We strongly believe in open source and giving to our community. We work directly with researchers in academia and seek out new perspectives with our intern and fellowship programs. We generalize our solutions and release them to the world as open source projects. We host discussions and publish our results.


STOC 2011 (Invited and accepted to SICOMP)

Distributed Verification and Hardness of Distributed Approximation

Atish Das Sarma, Stephan Holzer, Liah Kor, Amos Korman, Danupon Nanongkai, Gopal Pandurangan, David Peleg, Roger Wattenhofer, Atish Das Sarma, Stephan Holzer, Liah Kor, Amos Korman, Danupon Nanongkai, Gopal Pandurangan, David Peleg, Roger Wattenhofer

We study the verification problem in distributed networks, stated as follows. Let H be a subgraph of a network G where each vertex of G knows which edges incident on it are in H. We would like to verify whether H has some properties, e.g., if it is a tree or if it is connected (every node knows in the end of the process whether H has the specified property or not). We would like to perform this verification in a decentralized fashion via a distributed algorithm. The time complexity of verification is measured as the number of rounds of distributed communication.

In this paper we initiate a systematic study of distributed verification, and give almost tight lower bounds on the running time of distributed verification algorithms for many fundamental problems such as connectivity, spanning connected subgraph, and s-t cut verification.

We then show applications of these results in deriving strong unconditional time lower bounds on the hardness of distributed approximation for many classical optimization problems including minimum spanning tree, shortest paths, and minimum cut.

Many of these results are the first non-trivial lower bounds for both exact and approximate distributed computation and they resolve previous open questions.
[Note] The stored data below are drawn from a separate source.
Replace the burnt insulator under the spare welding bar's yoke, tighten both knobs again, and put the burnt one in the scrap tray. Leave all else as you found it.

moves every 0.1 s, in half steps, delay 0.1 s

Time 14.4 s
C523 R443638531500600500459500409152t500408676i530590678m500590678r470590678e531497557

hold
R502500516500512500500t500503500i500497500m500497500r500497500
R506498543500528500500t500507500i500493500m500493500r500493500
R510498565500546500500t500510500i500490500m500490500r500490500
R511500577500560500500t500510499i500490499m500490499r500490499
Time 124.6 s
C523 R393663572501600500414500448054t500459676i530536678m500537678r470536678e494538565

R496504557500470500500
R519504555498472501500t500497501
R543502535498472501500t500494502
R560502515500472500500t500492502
Moreover, our unconditional lower bound of approximating minimum spanning tree (MST) subsumes and improves upon the previous hardness of approximation bound of Elkin [STOC 2004] as well as the lower bound for (exact) MST computation of Peleg and Rubinovich [FOCS 1999]. Our result implies that there can be no distributed approximation algorithm for MST that is significantly faster than the current exact algorithm, for any approximation factor.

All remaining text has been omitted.